Later in his deposition, Ballesteros testified he didn't see footprints, just droplets of water. (Doc. 34-1 at 94-95, 98-100). Yet a declaration clarified there was a miscommunication and Ballesteros saw footprints. (Doc. 44-3). This is not an unexplained contradiction to clear testimony. Ballesteros' waffled between calling the spots footprints and droplets. Put simply, there is not enough to find this a sham affidavit. Cf. Latimer v. Roaring Toyz, Inc., 601 F.3d 1224, 1237 (11th Cir. 2010). And as much as the parties dispute whether the water spots were footprints, the Court must accept Ballesteros' version of events. Feliciano v. City of Miami Beach, 707 F.3d 1244, 1247 (11th Cir. 2013).
There was at least one wet floor sign in the area even though Ballesteros did not see it. Likewise, he didn't notice any mats near the front door, yet those perhaps were just out of the camera frame. While Ballesteros testified to falling backward on his arm, hands, and backside, video showed him falling forward on his hands and knees. In any event, Ballesteros suffered injuries including a herniated disk. So he brought a negligence claim, asserting breaches of several duties.
LEGAL STANDARD
Sitting in diversity over this negligence claim, the Court applies Florida substantive and federal procedural law. Global Quest, LLC v. Horizon Yachts Inc., 849 F.3d 1022, 1027 (11th Cir. 2017). "The court shall grant summary judgment if the movant shows that there is no genuine dispute as to any material fact and the movant is entitled to judgment as a matter of law." Fed. R. Civ. P. 56(a). A fact is "material" if it "might affect the outcome of the suit under the governing law." Anderson v. Liberty Lobby, Inc., 477 U.S. 242, 248 (1986). And a material fact is in genuine dispute "if the evidence is such that a reasonable jury could return a verdict for the nonmoving party." Id.

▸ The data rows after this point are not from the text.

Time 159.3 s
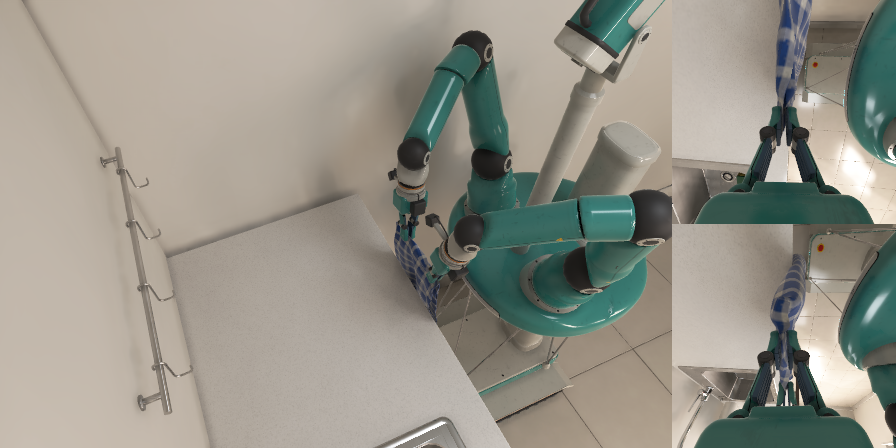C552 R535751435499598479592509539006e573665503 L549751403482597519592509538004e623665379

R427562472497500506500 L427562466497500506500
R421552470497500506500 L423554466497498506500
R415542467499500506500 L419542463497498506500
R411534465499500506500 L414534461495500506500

The moving party bears the initial burden to show the lack of genuinely disputed material fact. Shiver v. Chertoff, 549 F.3d 1342, 1343 (11th Cir. 2008). If carried, the burden shifts onto the nonmoving party to point out a genuine dispute. Boyle v. City of Pell City, 866 F.3d 1280, 1288 (11th Cir. 2018). At this stage, courts view all facts and draw all reasonable inferences in the light most favorable to the nonmoving party. Rojas v. Florida, 285 F.3d 1339, 1341-42 (11th Cir. 2002).
DISCUSSION
Slip and falls are a form of negligence, so plaintiffs must show duty, breach, causation, and damages. Oliver v. Winn-Dixie Stores, Inc., 291 So. 3d 126, 128 (Fla. Dist. Ct. App. 2020). Businesses owe invitees two duties: (1) to keep the premises reasonably safe; and (2) to warn of dangers the business knew (or should have known) about that the invitee couldn't discover. Norman v. DCI Biologicals Dunedin, LLC, 301 So. 3d 425, 428 (Fla. Dist. Ct. App. 2020). In these premises liability cases, a business must have "actual or constructive knowledge of the dangerous condition." Fla. Stat. § 768.0755(1). And the burden is on plaintiff to make that notice showing. Encarnacion v. Lifemark Hosps. of Fla., 211 So. 3d 275, 278 (Fla. Dist. Ct. App. 2017).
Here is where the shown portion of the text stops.